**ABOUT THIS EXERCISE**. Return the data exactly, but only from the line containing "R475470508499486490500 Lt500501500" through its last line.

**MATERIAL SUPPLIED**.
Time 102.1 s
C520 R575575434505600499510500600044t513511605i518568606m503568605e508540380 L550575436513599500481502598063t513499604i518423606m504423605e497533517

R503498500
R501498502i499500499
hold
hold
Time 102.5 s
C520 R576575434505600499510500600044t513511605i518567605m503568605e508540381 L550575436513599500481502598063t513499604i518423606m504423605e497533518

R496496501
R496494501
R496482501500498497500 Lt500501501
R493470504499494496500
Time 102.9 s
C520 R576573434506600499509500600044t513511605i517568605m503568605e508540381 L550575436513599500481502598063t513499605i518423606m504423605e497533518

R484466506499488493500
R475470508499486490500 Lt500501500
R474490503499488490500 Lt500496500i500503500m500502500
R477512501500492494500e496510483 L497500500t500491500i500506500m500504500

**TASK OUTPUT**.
R475470508499486490500 Lt500501500
R474490503499488490500 Lt500496500i500503500m500502500
R477512501500492494500e496510483 L497500500t500491500i500506500m500504500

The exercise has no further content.